Ten minutes later Barker looked through a half-open door and saw a woman dancing. It was dark in the room, one cheap lamp in the corner, forty-watt bulb, and some glow from the street, no curtains on the windows, there were never any curtains. He could still remember the song that was playing, an old Temptations number, vintage Temptations, before Eddie McKendrick left the group. The woman was dancing with a small man who swayed backwards and forwards like one of those bottom-heavy toys — it doesn’t matter how many times you push them over, or how hard, they always right themselves. Barker waited until she was facing him, then he called out to her.

‘Over here a moment.’

The music had changed by now, it was Smokey Robinson, and though she was still dancing, she was looking across at him, trying to understand what he was saying.

He waved at her. ‘Over here.’

She bent down, put her mouth beside the short man’s ear, then she stepped away from him and walked over, her eyes lowered. She had looked good from a distance. She looked even better close-up, black hair to her shoulders, a wide mouth, her body ungainly and voluptuous. He thought he had seen her before — though he wasn’t about to use a tired line like that. Yes, on Herbert Street. She had been climbing out of a car parked halfway up the hill. There was something about her awkwardness that had excited him. In the bright sunshine, her black dress had looked almost shabby, as if it had been washed too many times, and the whiteness of her legs showed through her thin black tights. He put his drink down, glanced over her shoulder.

‘That bloke you’re dancing with,’ he said.

‘What about him?’

‘He’s too short.’

She wasn’t sure what to think, whether to laugh or be insulted; her face remained perfectly balanced between the two possibilities, like a cat walking along the top of a fence.
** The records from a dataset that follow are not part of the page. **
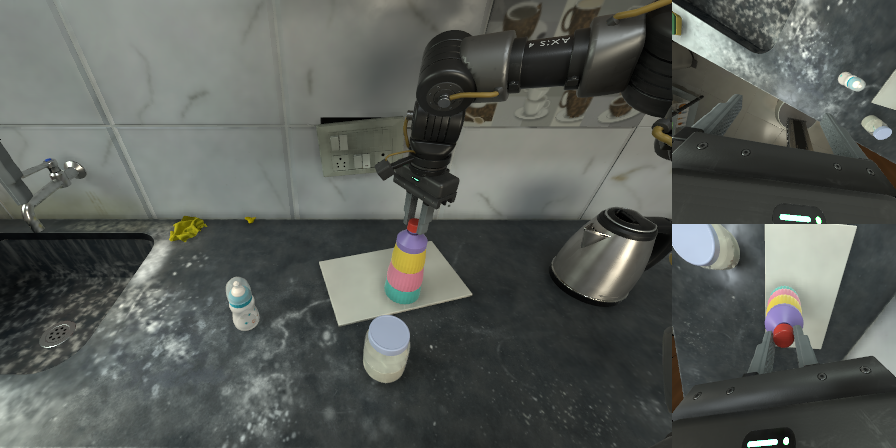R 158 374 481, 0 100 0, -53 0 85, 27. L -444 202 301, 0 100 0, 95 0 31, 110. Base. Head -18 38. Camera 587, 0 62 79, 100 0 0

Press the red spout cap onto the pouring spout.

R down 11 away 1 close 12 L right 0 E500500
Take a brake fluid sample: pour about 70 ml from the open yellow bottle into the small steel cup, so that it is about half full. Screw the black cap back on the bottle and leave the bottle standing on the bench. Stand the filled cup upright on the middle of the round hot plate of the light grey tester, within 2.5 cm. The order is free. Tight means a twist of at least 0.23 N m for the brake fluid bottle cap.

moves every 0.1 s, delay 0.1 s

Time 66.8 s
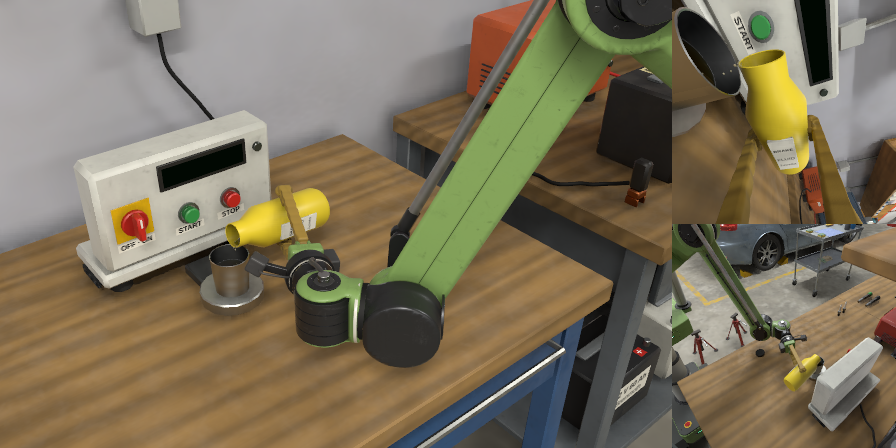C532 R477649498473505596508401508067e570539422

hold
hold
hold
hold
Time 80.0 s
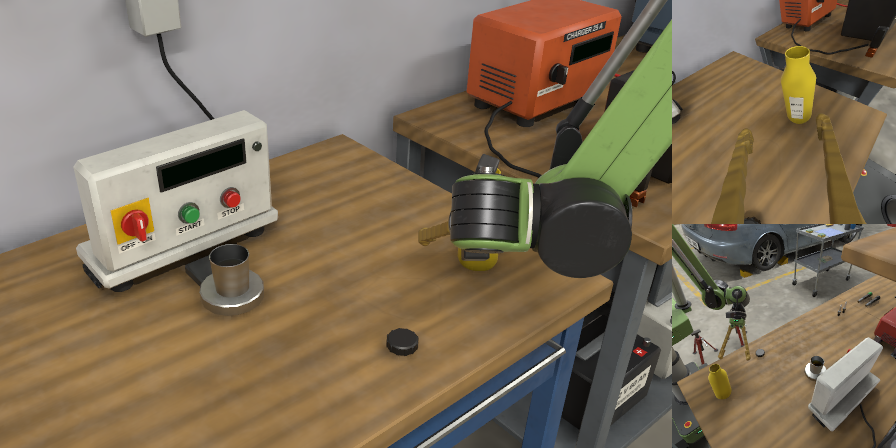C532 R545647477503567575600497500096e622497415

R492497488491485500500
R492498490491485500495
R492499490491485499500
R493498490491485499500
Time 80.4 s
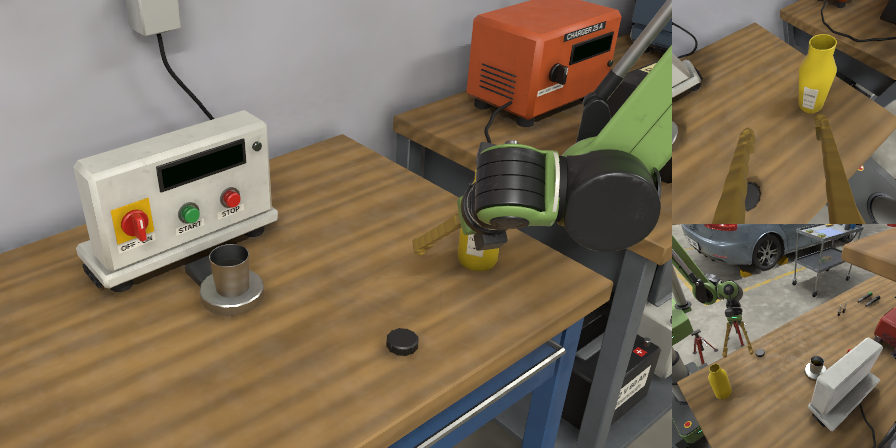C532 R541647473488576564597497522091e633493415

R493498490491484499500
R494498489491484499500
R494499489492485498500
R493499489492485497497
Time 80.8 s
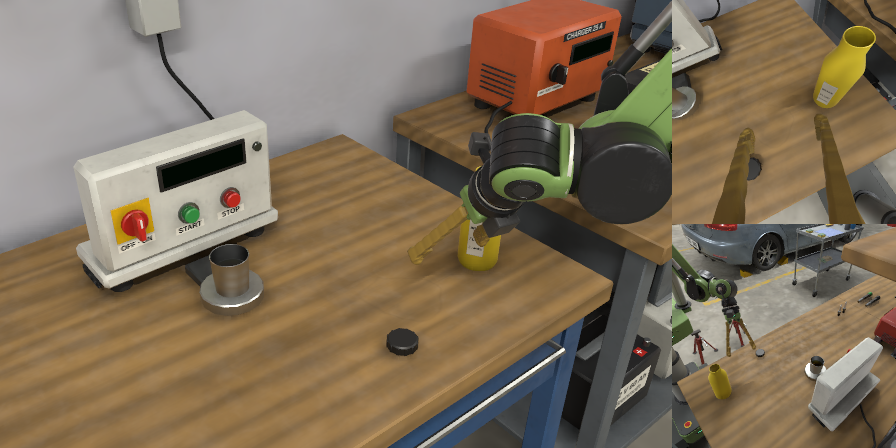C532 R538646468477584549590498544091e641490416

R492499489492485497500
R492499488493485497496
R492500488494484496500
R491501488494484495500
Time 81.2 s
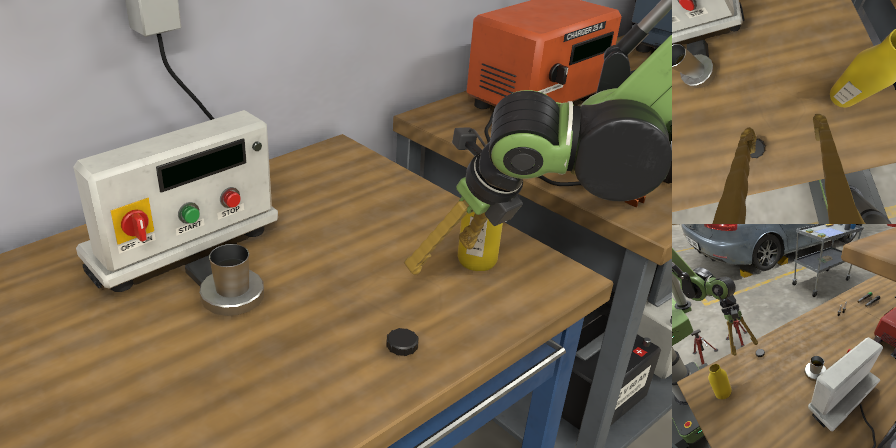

‘He’s not your husband, is he?’

‘I’m not married.’

‘Are you going out with him?’

She shook her head. ‘He’s just a friend.’

He paused for a moment, but then he saw that she was waiting for him to say something else.
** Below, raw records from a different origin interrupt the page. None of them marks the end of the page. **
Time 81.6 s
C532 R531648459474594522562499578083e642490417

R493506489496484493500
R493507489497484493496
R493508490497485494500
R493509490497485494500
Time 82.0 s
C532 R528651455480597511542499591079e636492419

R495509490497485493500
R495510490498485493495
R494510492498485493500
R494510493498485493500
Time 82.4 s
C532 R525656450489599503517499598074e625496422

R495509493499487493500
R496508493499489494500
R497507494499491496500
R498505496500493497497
‘You shouldn’t be dancing with a short bloke like that,’ he said, ‘not someone as good-looking as you. It doesn’t look right …’ She was keeping a straight face, as if he was giving her advice, but they both knew it was just talk. ‘I work in clubs,’ he went on. ‘I see people dancing all the time. I know what looks right.’

One song finished, another began. She glanced at her friend, who was standing by the window with a drink, then, after a while, her eyes returned to Barker again, a smile below the surface, shining, like treasure seen through water.